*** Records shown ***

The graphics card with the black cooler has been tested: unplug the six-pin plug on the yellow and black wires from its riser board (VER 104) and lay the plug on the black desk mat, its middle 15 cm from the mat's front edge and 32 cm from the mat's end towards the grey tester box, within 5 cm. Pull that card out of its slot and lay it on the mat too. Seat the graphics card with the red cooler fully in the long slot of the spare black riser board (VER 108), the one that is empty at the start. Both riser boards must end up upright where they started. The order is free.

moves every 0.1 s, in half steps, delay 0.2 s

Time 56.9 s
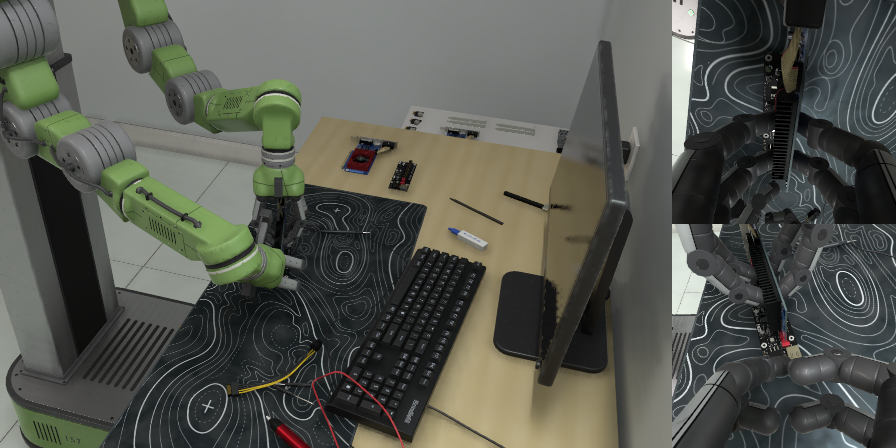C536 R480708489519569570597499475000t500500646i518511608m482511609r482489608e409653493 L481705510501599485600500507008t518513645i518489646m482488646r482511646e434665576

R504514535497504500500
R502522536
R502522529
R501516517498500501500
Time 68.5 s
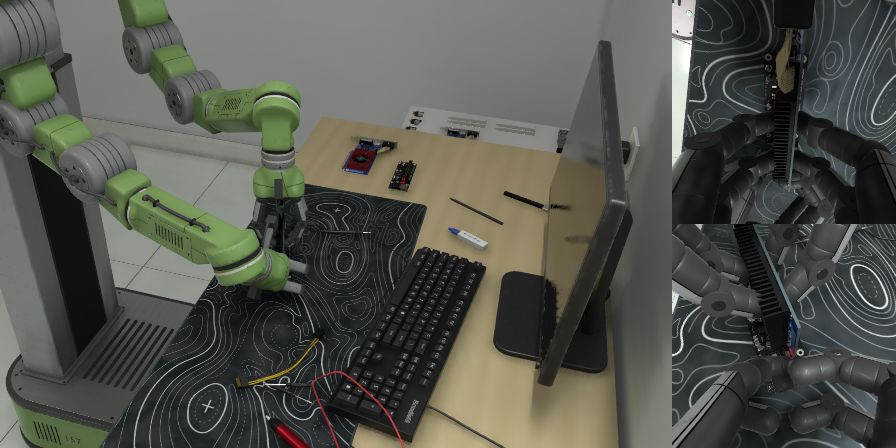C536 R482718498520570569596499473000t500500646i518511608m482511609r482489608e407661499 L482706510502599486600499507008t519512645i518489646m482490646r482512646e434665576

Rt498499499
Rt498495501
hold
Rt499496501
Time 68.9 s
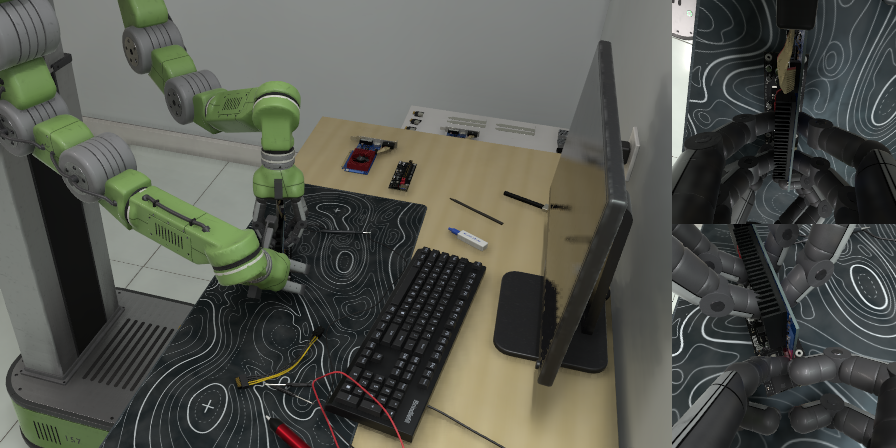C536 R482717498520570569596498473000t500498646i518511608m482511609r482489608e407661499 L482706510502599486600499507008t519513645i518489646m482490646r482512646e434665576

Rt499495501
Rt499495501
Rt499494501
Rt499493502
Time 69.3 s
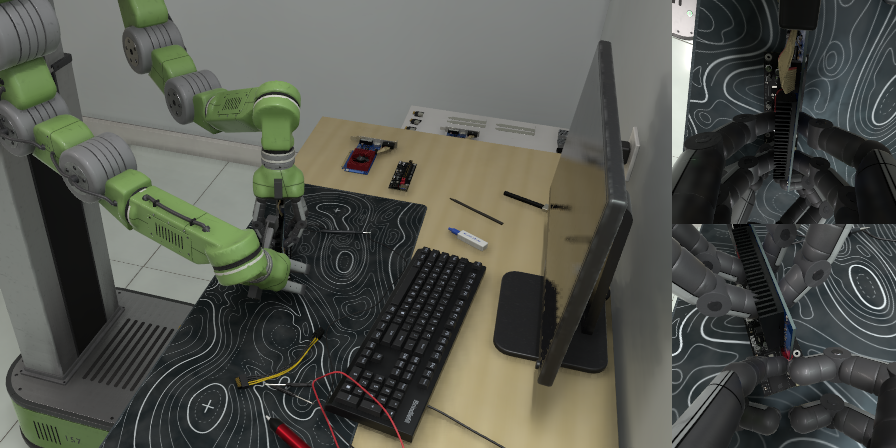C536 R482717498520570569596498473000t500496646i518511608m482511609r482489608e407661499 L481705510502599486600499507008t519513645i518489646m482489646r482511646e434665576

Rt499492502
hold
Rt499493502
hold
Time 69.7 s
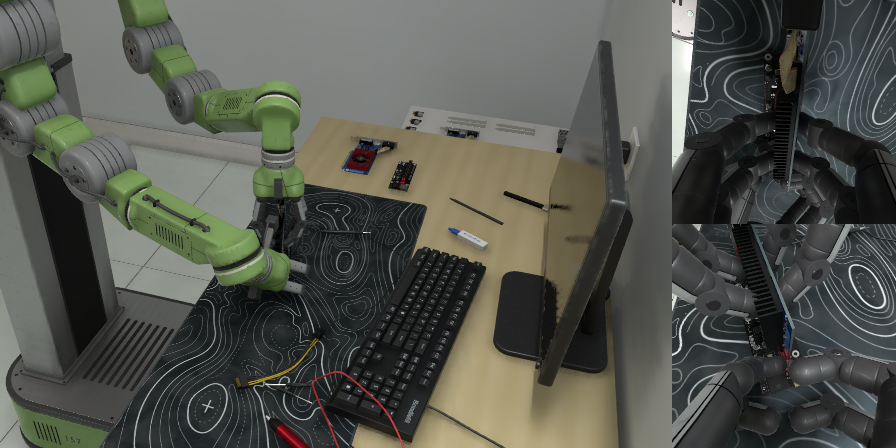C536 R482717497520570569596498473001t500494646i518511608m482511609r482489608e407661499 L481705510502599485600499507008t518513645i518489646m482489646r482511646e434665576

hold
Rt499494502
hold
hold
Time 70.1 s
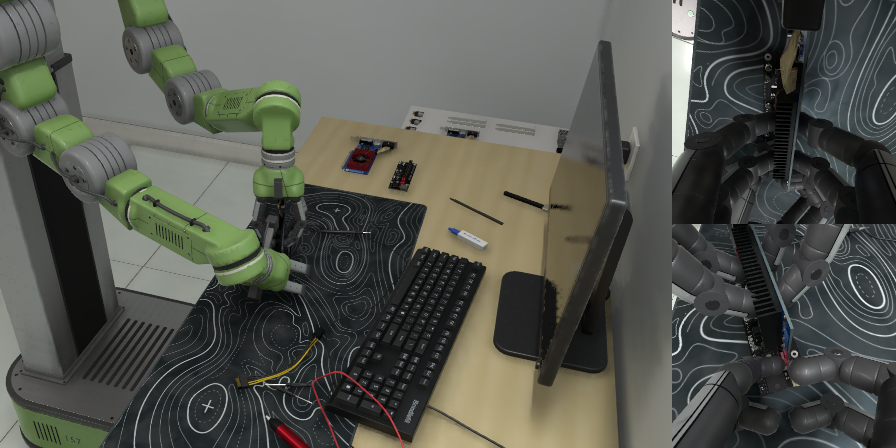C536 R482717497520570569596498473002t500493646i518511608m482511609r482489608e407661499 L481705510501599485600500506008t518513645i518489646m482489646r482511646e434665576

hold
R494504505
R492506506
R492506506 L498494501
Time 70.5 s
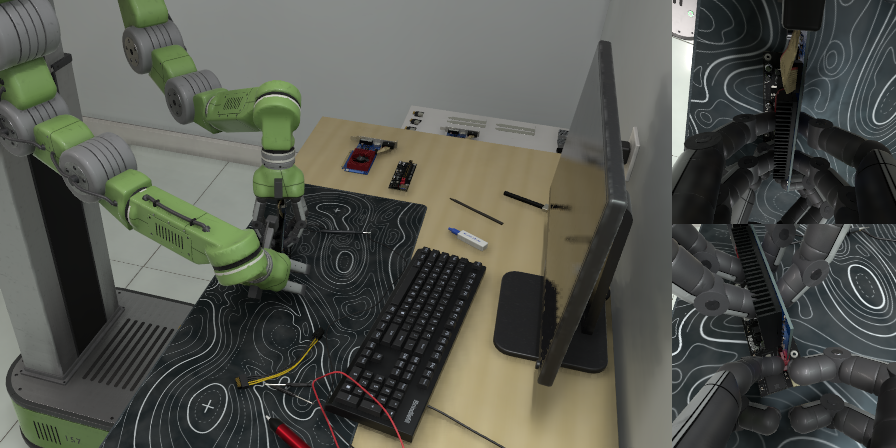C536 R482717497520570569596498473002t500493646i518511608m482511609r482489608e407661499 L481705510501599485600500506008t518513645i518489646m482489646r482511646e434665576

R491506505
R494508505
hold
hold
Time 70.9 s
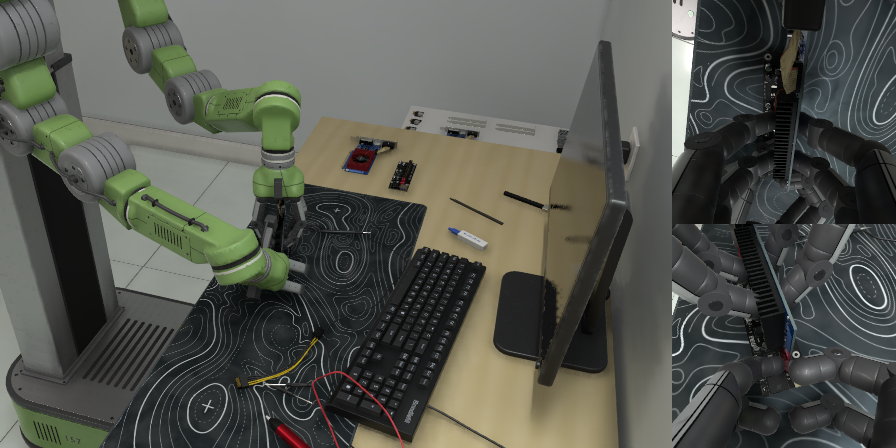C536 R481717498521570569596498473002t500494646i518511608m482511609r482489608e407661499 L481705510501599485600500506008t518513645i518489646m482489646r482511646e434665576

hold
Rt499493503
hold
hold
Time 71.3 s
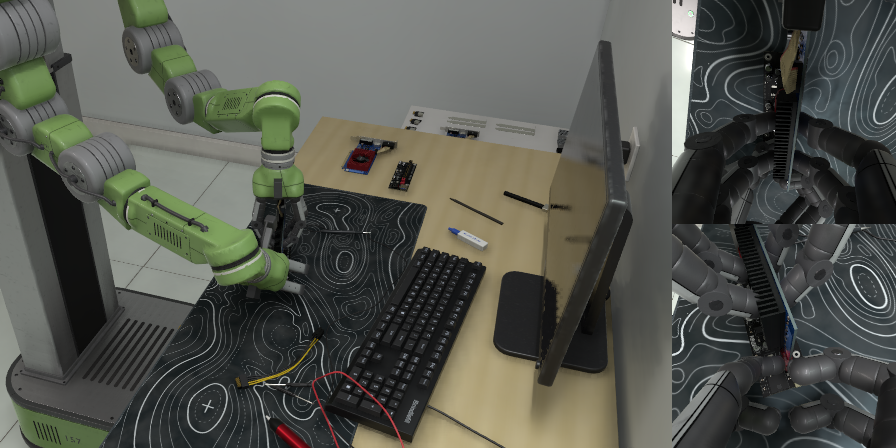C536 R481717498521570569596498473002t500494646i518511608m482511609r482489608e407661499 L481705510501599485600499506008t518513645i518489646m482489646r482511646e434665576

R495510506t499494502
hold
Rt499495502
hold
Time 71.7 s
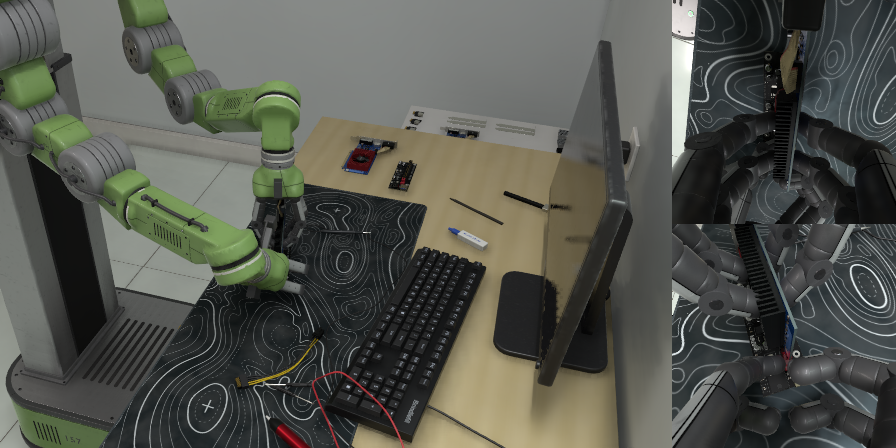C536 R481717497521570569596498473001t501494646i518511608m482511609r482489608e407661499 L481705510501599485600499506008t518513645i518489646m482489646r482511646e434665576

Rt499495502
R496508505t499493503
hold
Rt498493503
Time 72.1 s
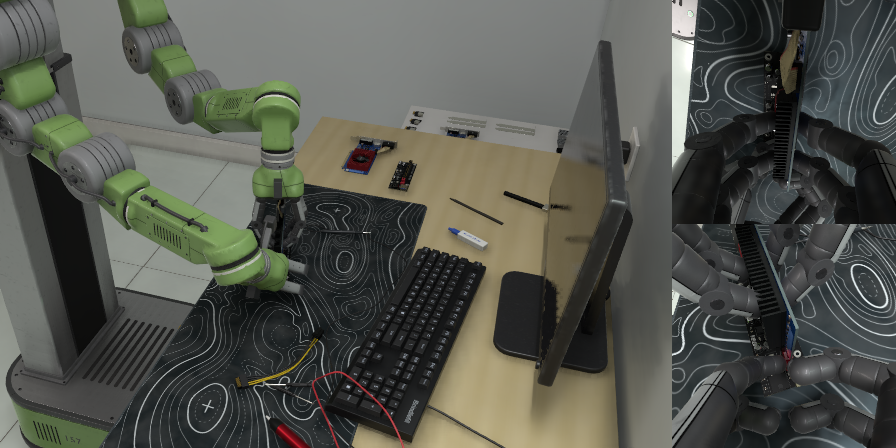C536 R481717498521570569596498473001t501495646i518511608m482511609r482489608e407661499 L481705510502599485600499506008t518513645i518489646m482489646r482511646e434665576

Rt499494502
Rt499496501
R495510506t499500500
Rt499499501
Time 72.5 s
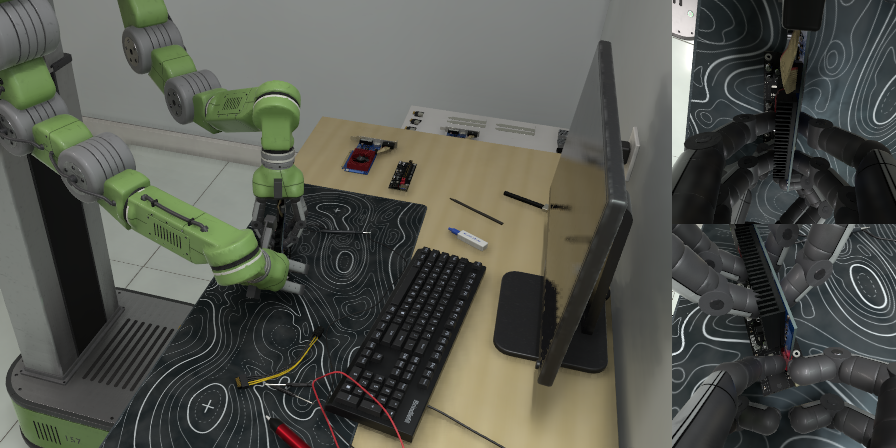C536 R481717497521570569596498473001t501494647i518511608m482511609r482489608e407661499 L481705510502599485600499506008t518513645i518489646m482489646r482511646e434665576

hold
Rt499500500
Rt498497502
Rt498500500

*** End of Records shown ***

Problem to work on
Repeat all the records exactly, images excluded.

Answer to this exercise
The graphics card with the black cooler has been tested: unplug the six-pin plug on the yellow and black wires from its riser board (VER 104) and lay the plug on the black desk mat, its middle 15 cm from the mat's front edge and 32 cm from the mat's end towards the grey tester box, within 5 cm. Pull that card out of its slot and lay it on the mat too. Seat the graphics card with the red cooler fully in the long slot of the spare black riser board (VER 108), the one that is empty at the start. Both riser boards must end up upright where they started. The order is free.

moves every 0.1 s, in half steps, delay 0.2 s

Time 56.9 s
C536 R480708489519569570597499475000t500500646i518511608m482511609r482489608e409653493 L481705510501599485600500507008t518513645i518489646m482488646r482511646e434665576

R504514535497504500500
R502522536
R502522529
R501516517498500501500
Time 68.5 s
C536 R482718498520570569596499473000t500500646i518511608m482511609r482489608e407661499 L482706510502599486600499507008t519512645i518489646m482490646r482512646e434665576

Rt498499499
Rt498495501
hold
Rt499496501
Time 68.9 s
C536 R482717498520570569596498473000t500498646i518511608m482511609r482489608e407661499 L482706510502599486600499507008t519513645i518489646m482490646r482512646e434665576

Rt499495501
Rt499495501
Rt499494501
Rt499493502
Time 69.3 s
C536 R482717498520570569596498473000t500496646i518511608m482511609r482489608e407661499 L481705510502599486600499507008t519513645i518489646m482489646r482511646e434665576

Rt499492502
hold
Rt499493502
hold
Time 69.7 s
C536 R482717497520570569596498473001t500494646i518511608m482511609r482489608e407661499 L481705510502599485600499507008t518513645i518489646m482489646r482511646e434665576

hold
Rt499494502
hold
hold
Time 70.1 s
C536 R482717497520570569596498473002t500493646i518511608m482511609r482489608e407661499 L481705510501599485600500506008t518513645i518489646m482489646r482511646e434665576

hold
R494504505
R492506506
R492506506 L498494501
Time 70.5 s
C536 R482717497520570569596498473002t500493646i518511608m482511609r482489608e407661499 L481705510501599485600500506008t518513645i518489646m482489646r482511646e434665576

R491506505
R494508505
hold
hold
Time 70.9 s
C536 R481717498521570569596498473002t500494646i518511608m482511609r482489608e407661499 L481705510501599485600500506008t518513645i518489646m482489646r482511646e434665576

hold
Rt499493503
hold
hold
Time 71.3 s
C536 R481717498521570569596498473002t500494646i518511608m482511609r482489608e407661499 L481705510501599485600499506008t518513645i518489646m482489646r482511646e434665576

R495510506t499494502
hold
Rt499495502
hold
Time 71.7 s
C536 R481717497521570569596498473001t501494646i518511608m482511609r482489608e407661499 L481705510501599485600499506008t518513645i518489646m482489646r482511646e434665576

Rt499495502
R496508505t499493503
hold
Rt498493503
Time 72.1 s
C536 R481717498521570569596498473001t501495646i518511608m482511609r482489608e407661499 L481705510502599485600499506008t518513645i518489646m482489646r482511646e434665576

Rt499494502
Rt499496501
R495510506t499500500
Rt499499501
Time 72.5 s
C536 R481717497521570569596498473001t501494647i518511608m482511609r482489608e407661499 L481705510502599485600499506008t518513645i518489646m482489646r482511646e434665576

hold
Rt499500500
Rt498497502
Rt498500500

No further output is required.